Prompting Decision Transformer for Few-Shot Policy Generalization
Mengdi Xu, Yikang Shen, Shun Zhang, Yuchen Lu, Ding Zhao, Joshua B. Tenenbaum, Chuang Gan
TL;DR
The paper addresses offline RL generalization to unseen tasks by leveraging a prompt-based inductive bias. It introduces Prompt-based Decision Transformer (Prompt-DT), which uses short trajectory prompts of length $K^\ Star$ to condition a Transformer-based policy and achieve few-shot generalization without finetuning. In five MuJoCo benchmarks, Prompt-DT outperforms its variants and a strong offline meta-RL baseline MACAW, and remains robust to prompt length while enabling extrapolation to out-of-distribution tasks.
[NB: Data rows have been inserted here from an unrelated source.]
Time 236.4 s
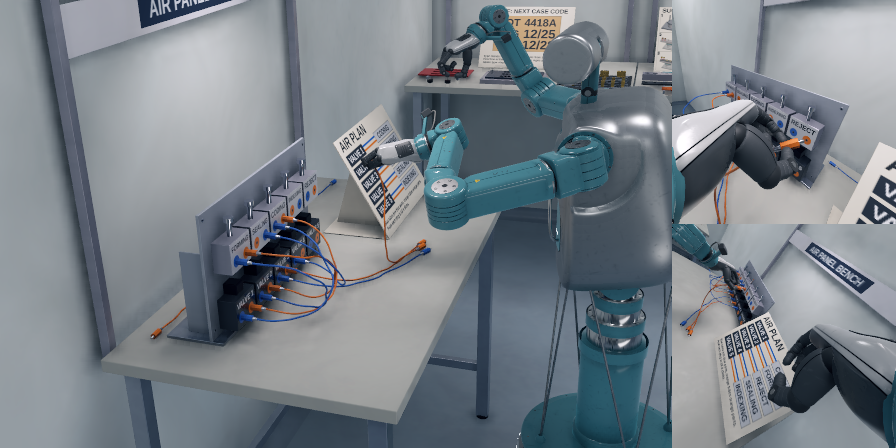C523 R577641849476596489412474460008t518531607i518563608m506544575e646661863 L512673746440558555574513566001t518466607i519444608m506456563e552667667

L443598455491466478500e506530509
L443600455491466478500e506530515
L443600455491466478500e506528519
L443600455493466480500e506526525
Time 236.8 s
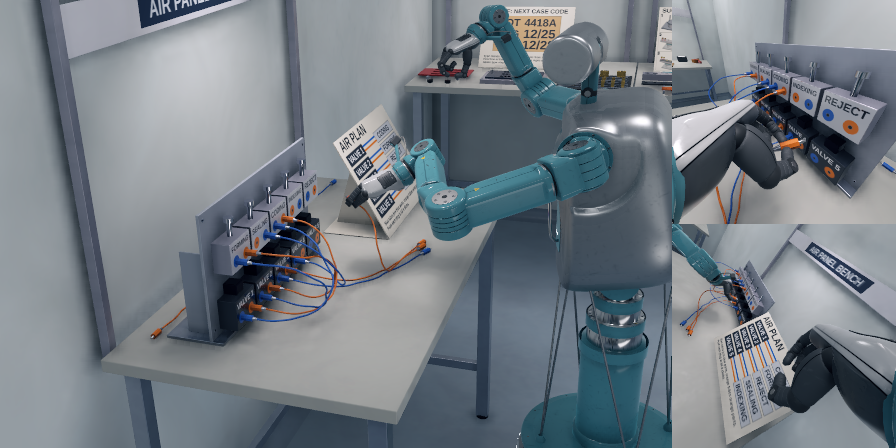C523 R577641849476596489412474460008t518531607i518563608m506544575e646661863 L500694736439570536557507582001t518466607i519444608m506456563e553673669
The results suggest that trajectory prompts can encode task information effectively and motivate broader use of prompt-based architectures for data-efficient RL.
Abstract
Humans can leverage prior experience and learn novel tasks from a handful of demonstrations. In contrast to offline meta-reinforcement learning, which aims to achieve quick adaptation through better algorithm design, we investigate the effect of architecture inductive bias on the few-shot learning capability. We propose a Prompt-based Decision Transformer (Prompt-DT), which leverages the sequential modeling ability of the Transformer architecture and the prompt framework to achieve few-shot adaptation in offline RL. We design the trajectory prompt, which contains segments of the few-shot demonstrations, and encodes task-specific information to guide policy generation. Our experiments in five MuJoCo control benchmarks show that Prompt-DT is a strong few-shot learner without any extra finetuning on unseen target tasks. Prompt-DT outperforms its variants and strong meta offline RL baselines by a large margin with a trajectory prompt containing only a few timesteps. Prompt-DT is also robust to prompt length changes and can generalize to out-of-distribution (OOD) environments.